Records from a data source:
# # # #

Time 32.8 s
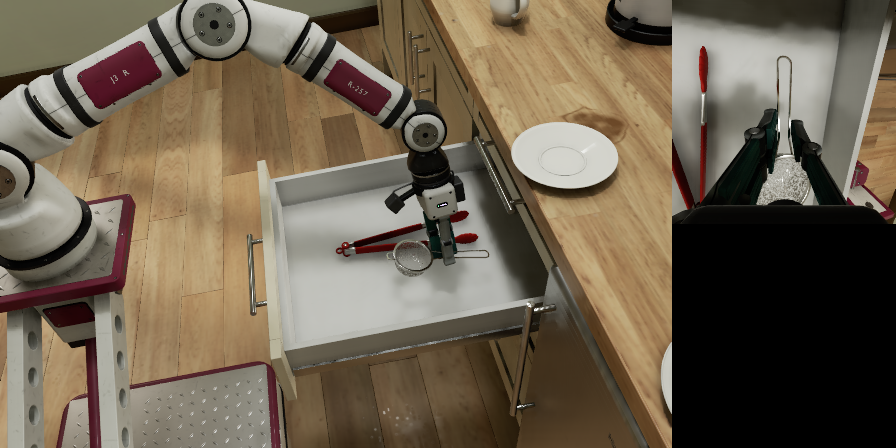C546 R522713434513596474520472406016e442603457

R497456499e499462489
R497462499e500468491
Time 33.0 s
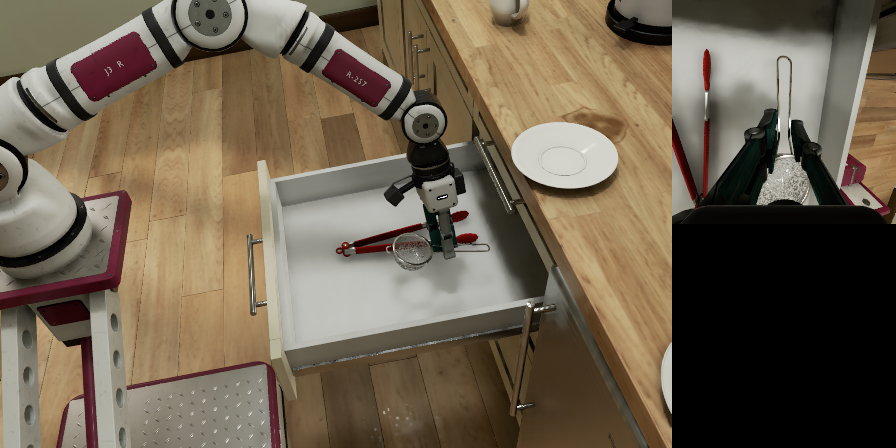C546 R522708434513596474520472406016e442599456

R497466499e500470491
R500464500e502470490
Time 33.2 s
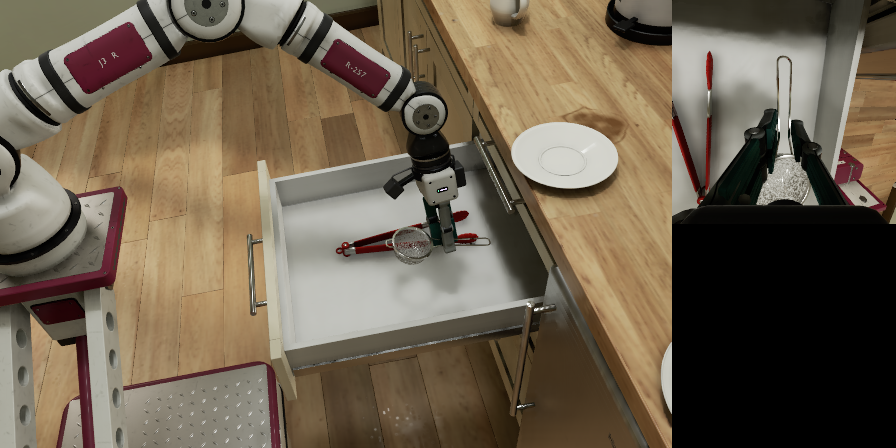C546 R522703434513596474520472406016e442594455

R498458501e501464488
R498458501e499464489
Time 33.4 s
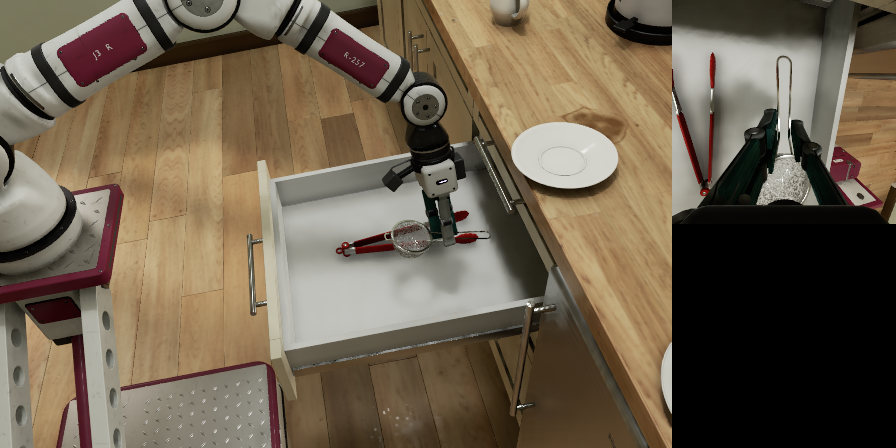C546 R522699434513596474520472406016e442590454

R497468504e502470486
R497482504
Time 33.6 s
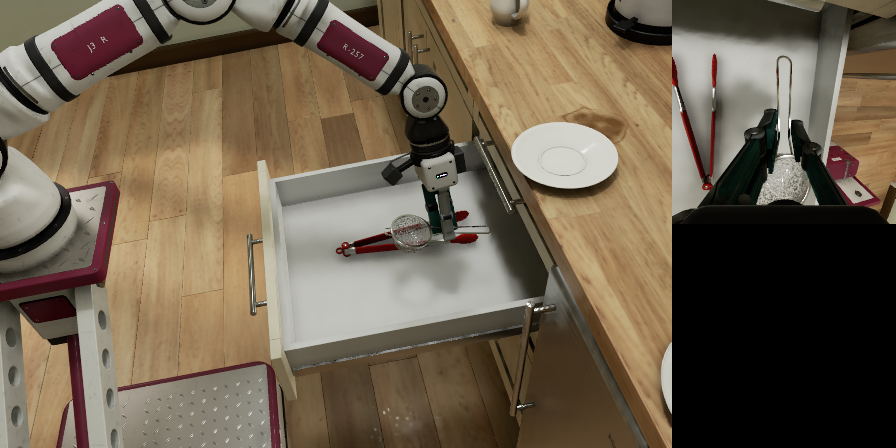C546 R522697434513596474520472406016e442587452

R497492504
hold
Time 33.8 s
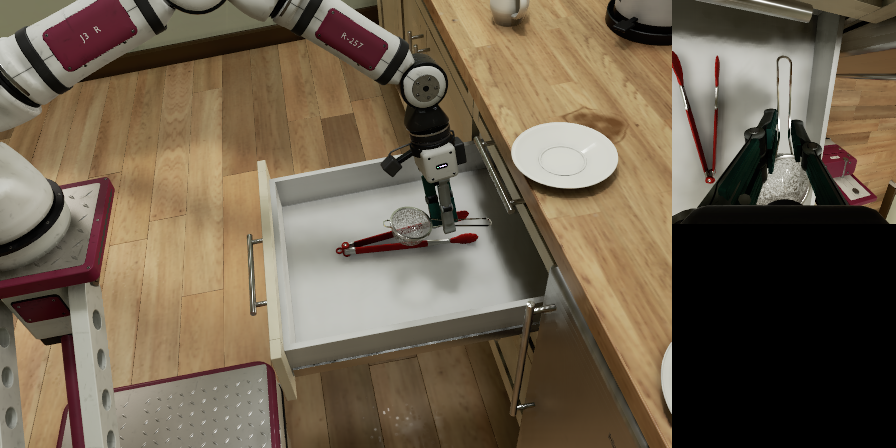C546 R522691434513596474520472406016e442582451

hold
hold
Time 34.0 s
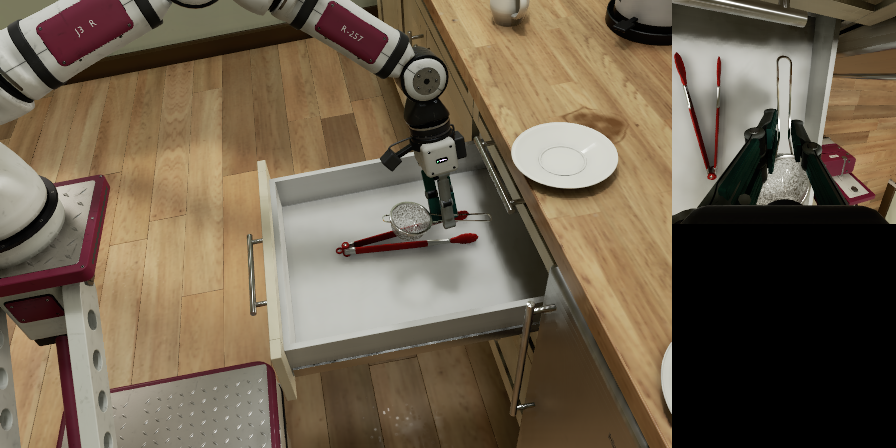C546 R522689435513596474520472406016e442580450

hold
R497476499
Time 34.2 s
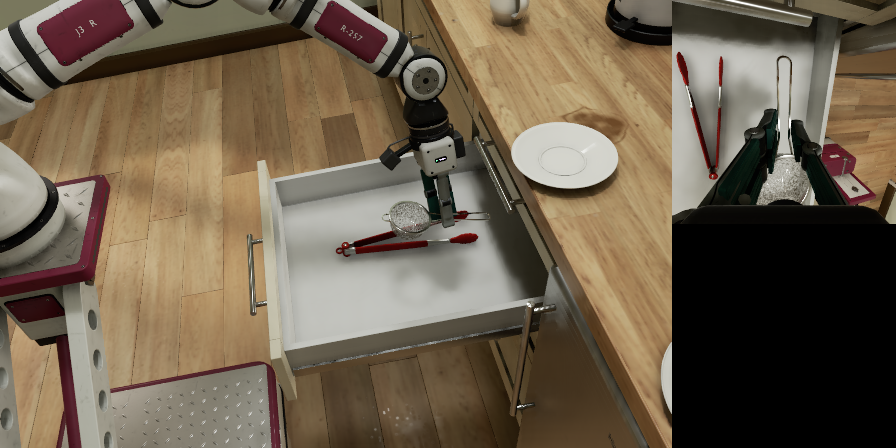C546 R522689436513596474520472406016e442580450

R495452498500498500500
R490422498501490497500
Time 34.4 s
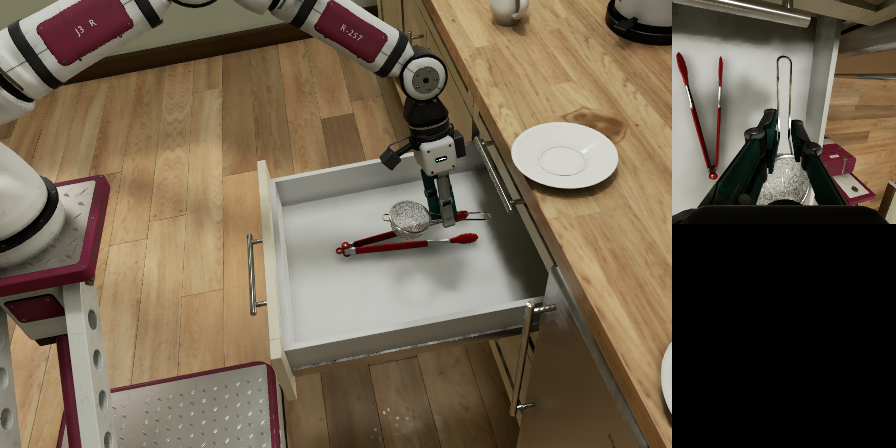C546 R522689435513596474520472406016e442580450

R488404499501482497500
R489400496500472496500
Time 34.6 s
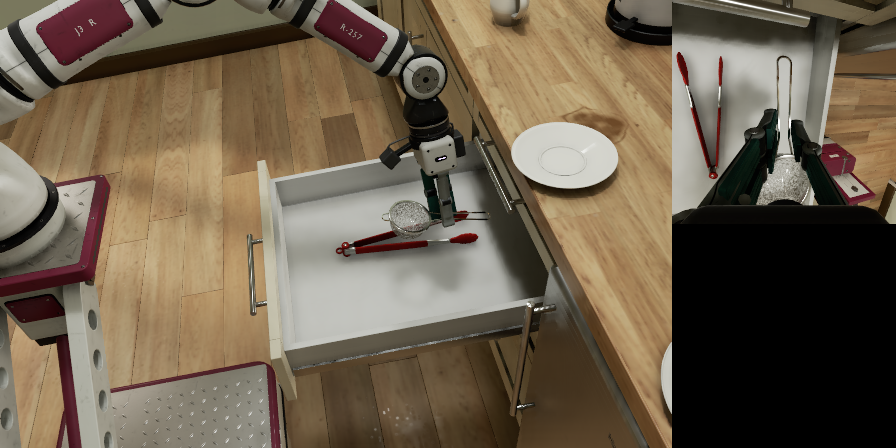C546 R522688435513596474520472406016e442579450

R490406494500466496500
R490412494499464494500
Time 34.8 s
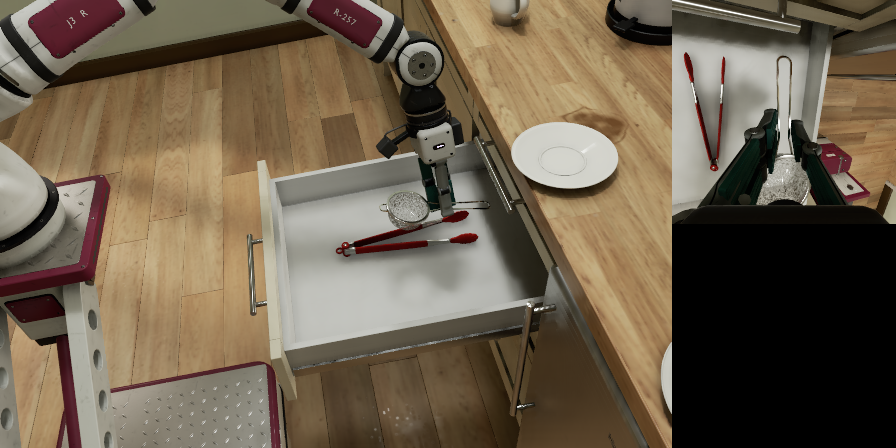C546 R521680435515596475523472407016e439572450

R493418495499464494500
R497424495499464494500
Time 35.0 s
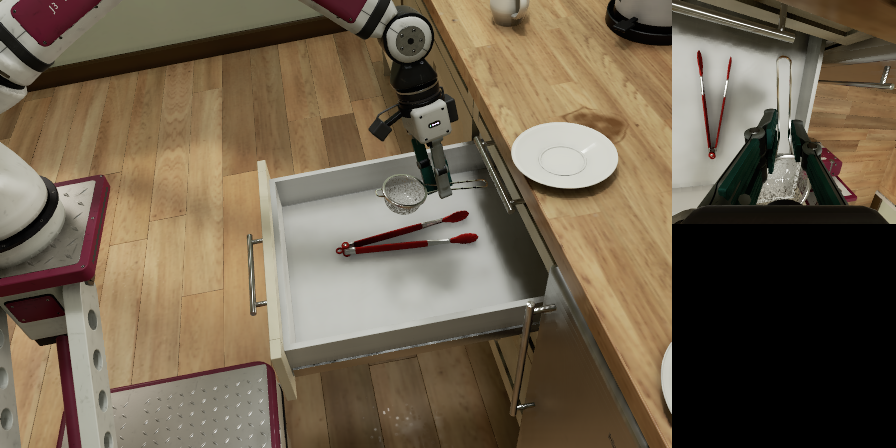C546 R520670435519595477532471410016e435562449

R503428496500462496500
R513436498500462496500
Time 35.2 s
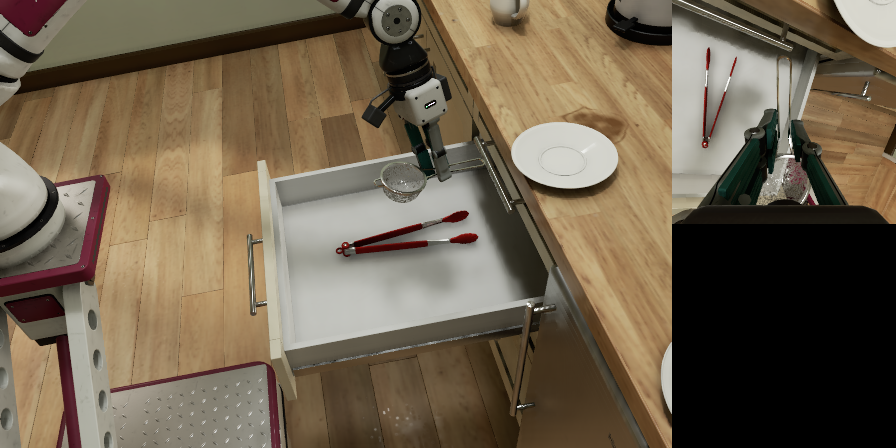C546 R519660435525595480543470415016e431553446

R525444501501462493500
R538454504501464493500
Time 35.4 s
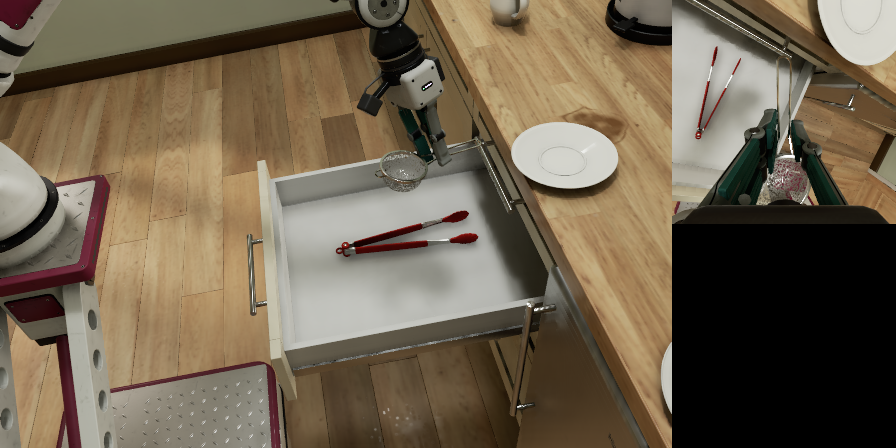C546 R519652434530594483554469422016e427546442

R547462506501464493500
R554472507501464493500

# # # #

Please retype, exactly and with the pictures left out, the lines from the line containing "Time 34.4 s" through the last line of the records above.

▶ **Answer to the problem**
Time 34.4 s
C546 R522689435513596474520472406016e442580450

R488404499501482497500
R489400496500472496500
Time 34.6 s
C546 R522688435513596474520472406016e442579450

R490406494500466496500
R490412494499464494500
Time 34.8 s
C546 R521680435515596475523472407016e439572450

R493418495499464494500
R497424495499464494500
Time 35.0 s
C546 R520670435519595477532471410016e435562449

R503428496500462496500
R513436498500462496500
Time 35.2 s
C546 R519660435525595480543470415016e431553446

R525444501501462493500
R538454504501464493500
Time 35.4 s
C546 R519652434530594483554469422016e427546442

R547462506501464493500
R554472507501464493500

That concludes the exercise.